Table 5: partially acetylated polyvinyl alcohols

Table 6: Increase in remission (ddE) for soiling on cotton

Table 7: Increase in remission (ddE) for soiling on cotton-polyester

Table 8: Increase in reflectance (ddE) for soiling on polyester

n.a .: not determined

Claims

claims

1. Use of polyvinyl alcohol to enhance the cleaning performance of detergents when washing textiles.

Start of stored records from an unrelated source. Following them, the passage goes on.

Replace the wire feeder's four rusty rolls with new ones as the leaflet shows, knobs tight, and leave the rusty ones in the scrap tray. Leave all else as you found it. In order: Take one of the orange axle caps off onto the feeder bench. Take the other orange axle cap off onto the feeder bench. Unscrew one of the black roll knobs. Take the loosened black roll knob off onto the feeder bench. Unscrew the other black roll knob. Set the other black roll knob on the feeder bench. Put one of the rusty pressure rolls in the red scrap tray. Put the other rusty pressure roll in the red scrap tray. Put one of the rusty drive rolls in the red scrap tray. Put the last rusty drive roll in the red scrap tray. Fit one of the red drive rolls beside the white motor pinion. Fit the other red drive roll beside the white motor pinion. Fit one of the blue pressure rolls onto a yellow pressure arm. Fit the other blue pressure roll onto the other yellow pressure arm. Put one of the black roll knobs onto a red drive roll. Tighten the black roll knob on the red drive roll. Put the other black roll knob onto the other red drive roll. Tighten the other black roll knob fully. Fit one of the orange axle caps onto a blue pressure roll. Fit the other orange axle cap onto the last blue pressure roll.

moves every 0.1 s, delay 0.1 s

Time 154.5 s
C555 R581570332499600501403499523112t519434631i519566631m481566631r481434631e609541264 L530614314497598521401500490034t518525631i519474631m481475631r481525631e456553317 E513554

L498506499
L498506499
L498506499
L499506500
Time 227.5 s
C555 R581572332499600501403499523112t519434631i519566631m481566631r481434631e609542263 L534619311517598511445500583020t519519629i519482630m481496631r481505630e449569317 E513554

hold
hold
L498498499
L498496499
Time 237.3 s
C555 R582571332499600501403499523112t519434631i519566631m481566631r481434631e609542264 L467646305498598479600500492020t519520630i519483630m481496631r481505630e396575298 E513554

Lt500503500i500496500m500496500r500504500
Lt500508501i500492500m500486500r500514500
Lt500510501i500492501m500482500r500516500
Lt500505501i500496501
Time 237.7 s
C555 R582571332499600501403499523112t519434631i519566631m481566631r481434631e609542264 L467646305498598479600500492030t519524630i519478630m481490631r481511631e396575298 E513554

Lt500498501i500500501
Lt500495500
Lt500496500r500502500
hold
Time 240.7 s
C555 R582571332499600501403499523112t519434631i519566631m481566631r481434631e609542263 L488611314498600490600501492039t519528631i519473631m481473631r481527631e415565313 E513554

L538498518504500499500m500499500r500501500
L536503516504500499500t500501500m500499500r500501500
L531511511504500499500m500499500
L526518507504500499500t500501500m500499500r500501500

2. Use of polyvinyl alcohol to enhance the cleaning performance of detergents when washing textiles made of or containing cotton.

3. Use according to claim 1 or 2, characterized in that the polyvinyl alcohol has a molar mass in the range from 3000 g / mol to 320000 g / mol, in particular 8000 g / mol to 200000 g / mol.

4. Use according to one of claims 1 to 3, characterized in that the polyvinyl alcohol is a partially saponified polyvinyl alcohol ester, in particular a polyvinyl acetate, with a residual content of acyl groups, in particular acetyl groups, up to about 80% by weight, in particular of 10% to 70% by weight.

5. Use according to one of claims 1 to 4, characterized in that the polyvinyl alcohol is used simultaneously with surfactant, the weight ratio of surfactant to polyvinyl alcohol in the range from 20: 1 to 5: 1, in particular 15: 1 to 7: 1 lies.

6. Laundry detergent which contains polyvinyl alcohol and 5% by weight to 30% by weight, in particular 10% by weight to 25% by weight, of surfactant.

7. Composition according to claim 6, characterized in that it contains 0.1 wt .-% to 10 wt .-%, in particular 1 wt .-% to 4 wt .-% polyvinyl alcohol.

8. Composition according to claim 6 or 7, characterized in that the weight ratio of surfactant to polyvinyl alcohol is in the range from 20: 1 to 5: 1, in particular 15: 1 to 7: 1.

9. Composition according to one of claims 6 to 8, characterized in that it has at least a part of the polyvinyl alcohol in the form of a bag comprising the remaining detergent components and optionally the remaining part of the polyvinyl alcohol made of polyvinyl alcohol or material containing polyvinyl alcohol.

10. Composition according to one of claims 6 to 9, characterized in that it has a bulk density in the range from 600 g / 1 to 1200 g / 1, in particular in the range from 700 g / 1 to 1000 g / 1.

11. Agent according to one of claims 7 to 11, characterized in that it has an average grain size in the range from 0.8 mm to 6 mm, in particular in the range from 1 mm to 3 mm.